Tamarind, too, was a feature of the summer. My friends and I cycled around various areas looking for the right mix of sweet and sour tamarinds and upon finding them, stoned the life out of the trees, to gather ripe tamarinds encased perfectly in hollow shells. Star gooseberries were another favourite. The house opposite my apartment had a star gooseberry tree that I never got to fully exploit; I didn’t want to risk being humiliated by the owners in full view of people from my apartment, in case I rubbed them the wrong way. It was painful to watch the berries grow in clusters and not be able to do a thing about it.
Occasionally, dad or mom would casually announce after dinner—“let’s go for a movie!” We would walk to the theatre, which was barely a kilometre away and buy four balcony tickets for hundred rupees. The theatre and its terrible films were truly a special part of our lives. The last movie I watched there left an indelible impression on me as a teenager. The best nights would be those when the fun was triple-fold—we would eat Chinese food at this one restaurant, watch a movie at the theatre and also eat kulfi after coming home. Those form some of the most special memories.
My journey with music began in this modest town. It is here that I took piano lessons in Western classical and learnt Hindustani vocals for the first time.
Of all the things, there is one thing I’ve come to revisit and deeply appreciate about my childhood town. My locality was predominantly Hindu. Just a few kilometres to its west was a ‘Mohalla’ that was predominantly Muslim which had a mosque; equidistant on the eastern side, was an area that was predominantly catholic, complete with a church and all. This was not by design. It was just how it was. My school seemed to have an equal proportion of Hindus, Christians and Muslims. From age eight onwards—when I joined the school—I, a Hindu boy, had Muslims and Christians as my dearest friends till I left this school. I grew up hearing the Azaan. My classmates took a break while playing to go offer Namaaz. I spent time in the homes of Christian and Muslim families. One particular December, Kunal, Nikhil and myself—three Hindu boys—collected money from the houses in our apartment and made a Christmas crib for our (mostly Hindu) society. There was no mention of religion, neither by the adults nor by us children. It was almost vulgar to talk about religion openly like that.
At a time when religious fundamentalism has permeated all corners of the country and made its way into the living rooms of the most privileged and affluent today, such pluralism rooted in Gandhian values, in a small unremarkable town filled with lower middle-class to middle-class Indians was something truly remarkable. Somehow, most of our parents weren’t bigoted assholes and they made sure we children didn’t turn into one; unless it was a co-incidence and I had somehow missed crossing paths with all such people, which, of course, is technically possible.
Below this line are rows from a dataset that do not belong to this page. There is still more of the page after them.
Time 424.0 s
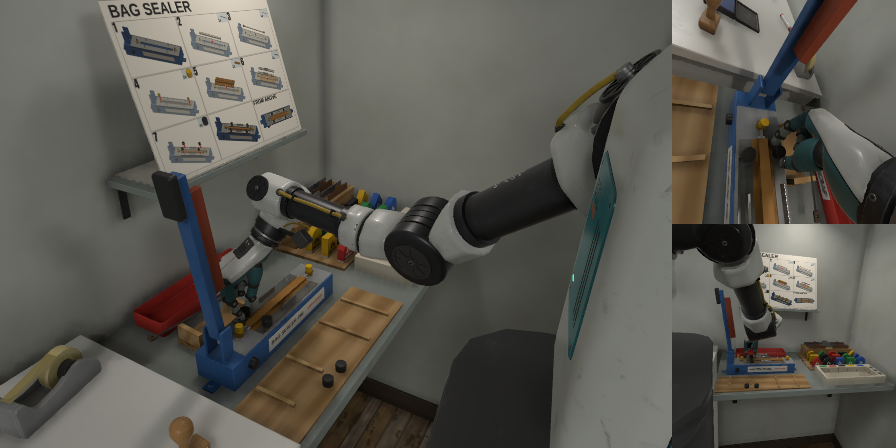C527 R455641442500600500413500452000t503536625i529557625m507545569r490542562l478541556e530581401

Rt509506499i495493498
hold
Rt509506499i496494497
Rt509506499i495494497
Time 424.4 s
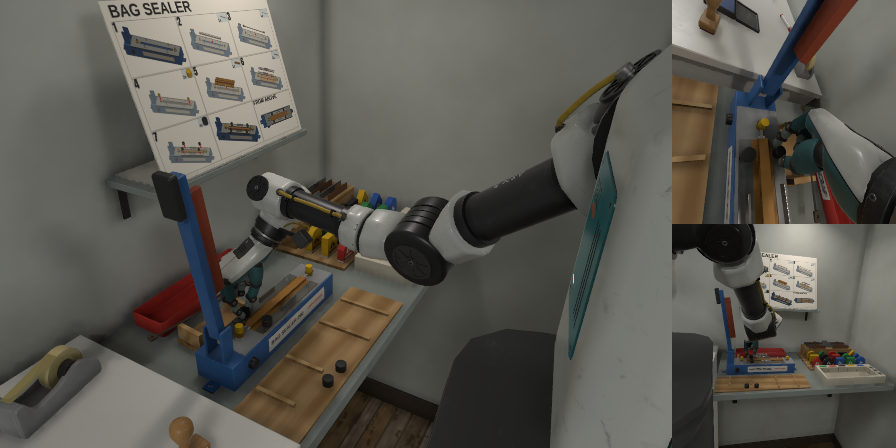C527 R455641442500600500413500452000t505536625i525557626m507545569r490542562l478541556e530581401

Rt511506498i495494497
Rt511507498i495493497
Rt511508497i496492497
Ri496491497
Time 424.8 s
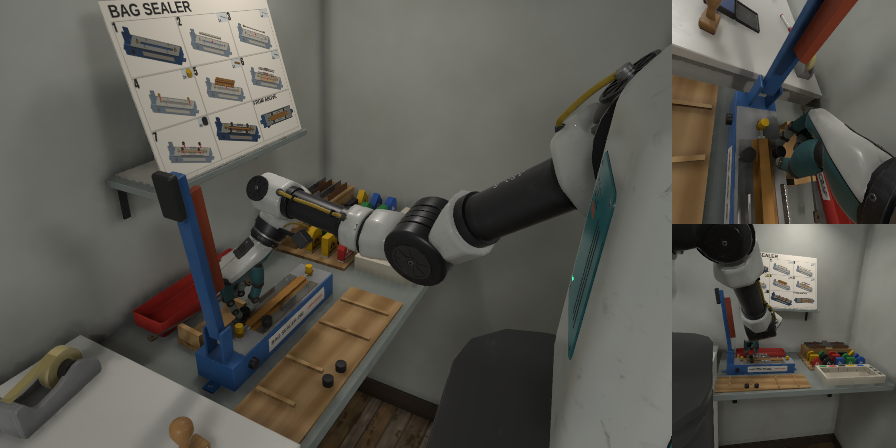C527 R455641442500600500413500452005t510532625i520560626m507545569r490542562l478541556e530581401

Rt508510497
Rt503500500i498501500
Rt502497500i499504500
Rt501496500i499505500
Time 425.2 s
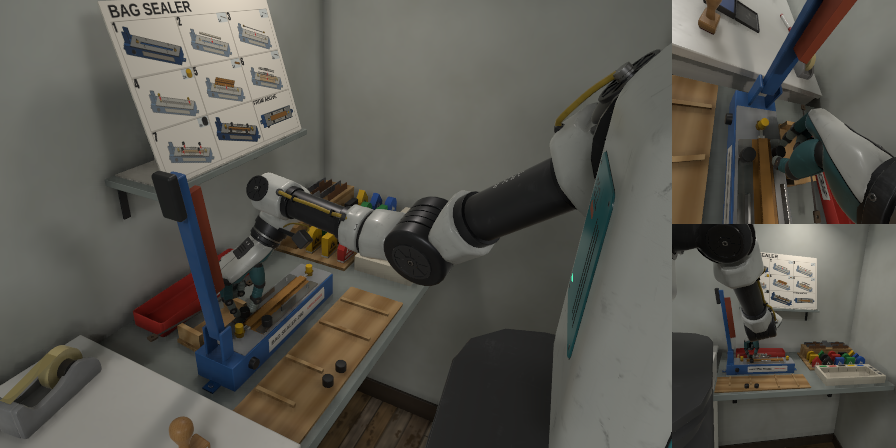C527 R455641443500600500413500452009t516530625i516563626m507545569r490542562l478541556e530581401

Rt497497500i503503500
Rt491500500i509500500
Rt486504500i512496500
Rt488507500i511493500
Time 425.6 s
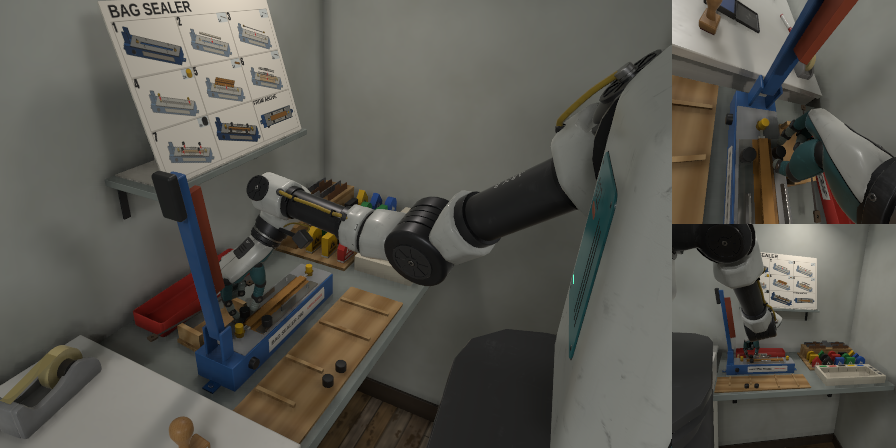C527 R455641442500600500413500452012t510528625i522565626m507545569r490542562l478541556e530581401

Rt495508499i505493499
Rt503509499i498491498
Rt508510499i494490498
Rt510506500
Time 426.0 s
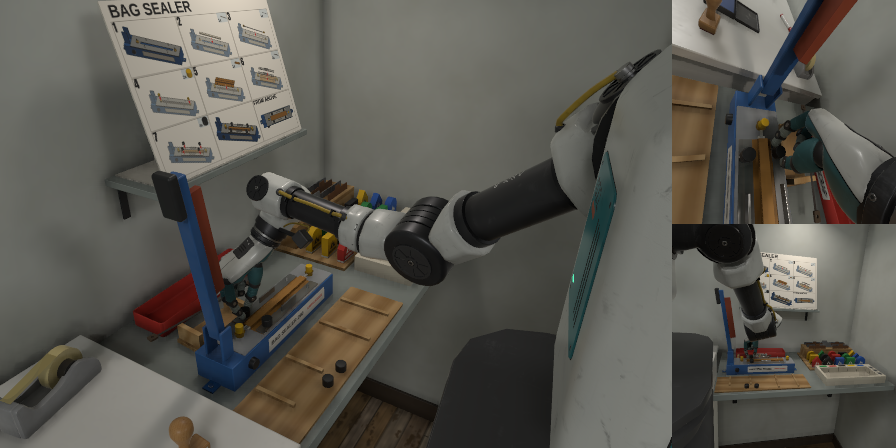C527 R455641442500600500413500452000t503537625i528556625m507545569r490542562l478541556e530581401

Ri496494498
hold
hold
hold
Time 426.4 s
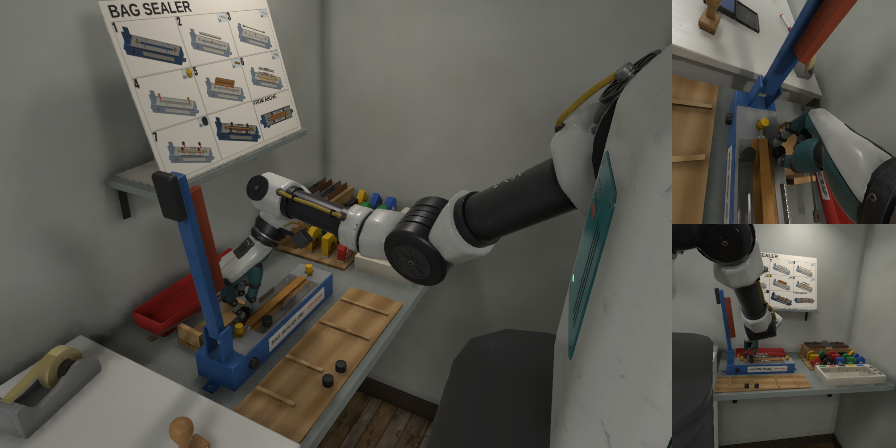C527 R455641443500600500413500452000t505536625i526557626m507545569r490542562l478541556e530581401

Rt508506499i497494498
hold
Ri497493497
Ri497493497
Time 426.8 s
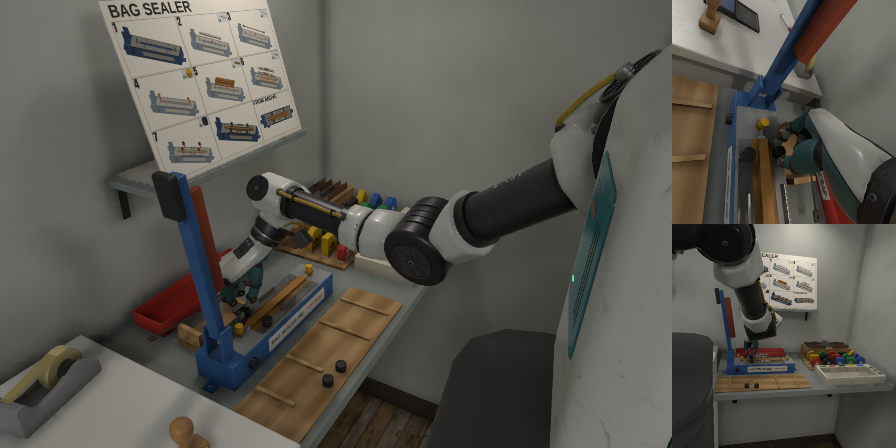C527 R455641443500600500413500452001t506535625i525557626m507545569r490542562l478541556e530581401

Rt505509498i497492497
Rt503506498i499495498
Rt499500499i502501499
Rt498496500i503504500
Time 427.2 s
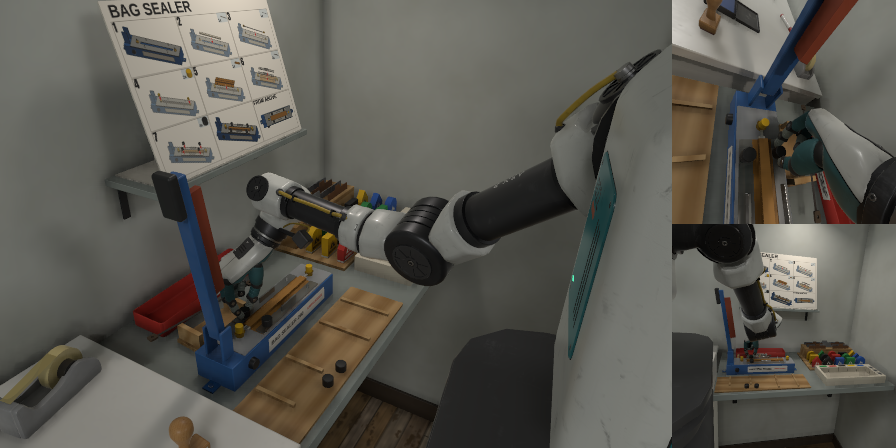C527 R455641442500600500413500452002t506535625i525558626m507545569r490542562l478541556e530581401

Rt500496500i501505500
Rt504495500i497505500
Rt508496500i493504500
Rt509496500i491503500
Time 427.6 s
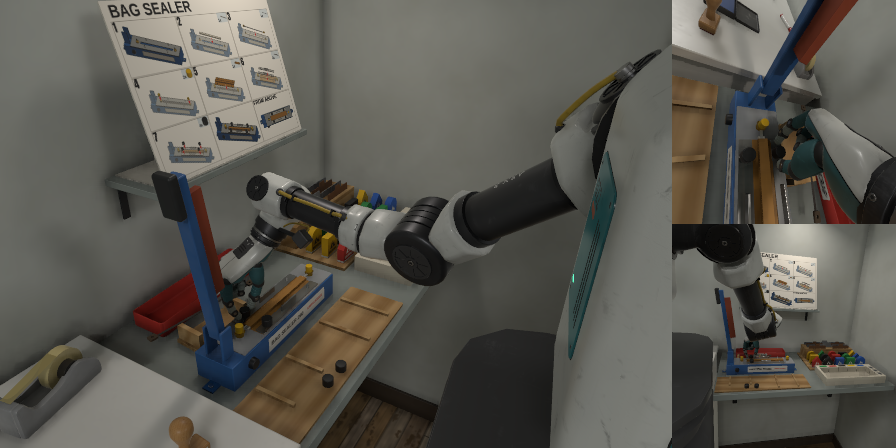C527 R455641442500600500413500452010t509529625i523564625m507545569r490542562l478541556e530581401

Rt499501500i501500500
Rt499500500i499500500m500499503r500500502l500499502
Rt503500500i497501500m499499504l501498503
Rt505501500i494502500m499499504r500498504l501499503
Even though this secular utopia came crashing down when I was hit with reality soon after leaving this town, the deed had already been done—I had successfully not turned into a bigoted asshole myself. For this life lesson alone, I am grateful to my precious hometown.
The greatest gift one can receive in their lifetime is a good childhood. I am eternally grateful to my parents for giving me that and a lot more.